Choctaw / Ancestral Choctaw Relevance:
• Explicit references: Yes — the Choctaw are one of the three primary case studies, with detailed treatment of their kinship system in both the precontact and post-Removal periods.
• The report is entirely focused on postcontact transformations—especially the 19th-century impact of Removal, missionary education, U.S. Indian policy, and legal restructuring in Indian Territory.
• Spoehr does not use archaeological material culture as evidence, but his descriptions of household organization, clan affiliation, and community settlement logic (e.g., dispersed farmsteads vs. compact villages) may help archaeologists frame site function and spatial patterning in late 18th–19th century Choctaw contexts.
Assessment for CRM Use / Archaeological Utility:
• Although the report does not contain archaeological field data, it may still be useful to CRM archaeologists working on historical Choctaw sites, particularly in:
o Interpreting household composition and settlement patterns based on kinship logic.
o Contextualizing postcontact and post-Removal changes in site layout or artifact distribution (e.g., gendered activity spaces, property inheritance).
o Supporting tribal consultations that integrate social and political changes with material expectations.
• However, its use of outdated frameworks (e.g., "acculturation," "disintegration of native institutions") should be interpreted critically. It is descriptive and lacks Indigenous perspectives.
Data Presentation / Decolonizing Commentary:
• Language and assumptions: Spoehr’s approach reflects mid-20th century acculturation theory. He views cultural change as a linear progression away from “traditional” systems toward “Western” norms, often using terms like “loss,” “breakdown,” or “replacement.” There's no discussion of resilience, continuity, or Indigenous perspectives on change.

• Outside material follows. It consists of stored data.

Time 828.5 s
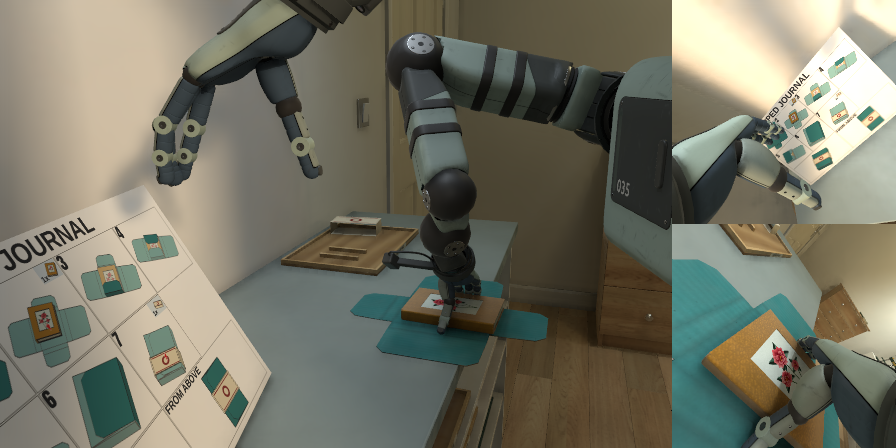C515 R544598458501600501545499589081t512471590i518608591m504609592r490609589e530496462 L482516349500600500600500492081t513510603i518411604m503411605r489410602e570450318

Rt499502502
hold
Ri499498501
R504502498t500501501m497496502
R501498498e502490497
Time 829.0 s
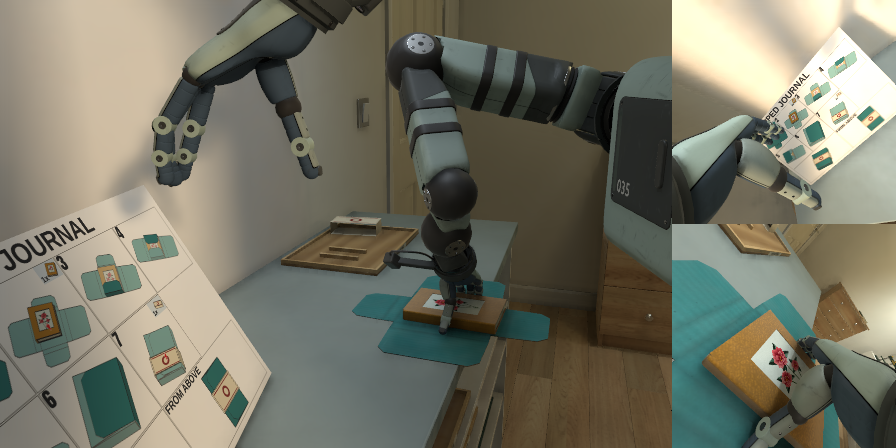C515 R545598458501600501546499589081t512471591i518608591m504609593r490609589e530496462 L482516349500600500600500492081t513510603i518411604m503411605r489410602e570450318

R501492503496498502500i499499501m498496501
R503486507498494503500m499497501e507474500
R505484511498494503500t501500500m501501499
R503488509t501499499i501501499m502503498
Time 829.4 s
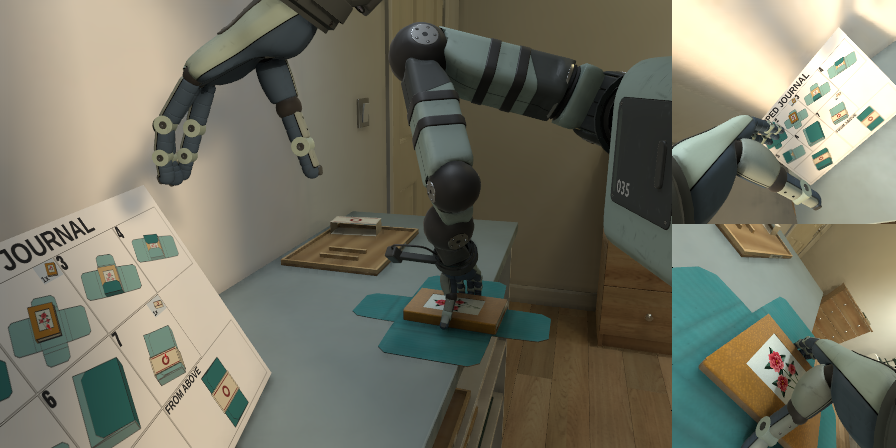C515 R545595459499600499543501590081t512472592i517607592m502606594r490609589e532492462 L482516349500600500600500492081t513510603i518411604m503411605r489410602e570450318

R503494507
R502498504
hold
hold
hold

• Biases: The tone is authoritative and comparative but lacks engagement with contemporary or descendant community voices. Spoehr generalizes from limited historic sources and selectively uses ethnographic data without considering the political context of those records.
• Opportunities for reframing: A modern approach would reexamine the same kinship shifts as acts of adaptation, sovereignty, and cultural negotiation, rather than mere cultural erosion. His documented legal and educational shifts could be reinterpreted as responses to colonial pressure rather than passive assimilation.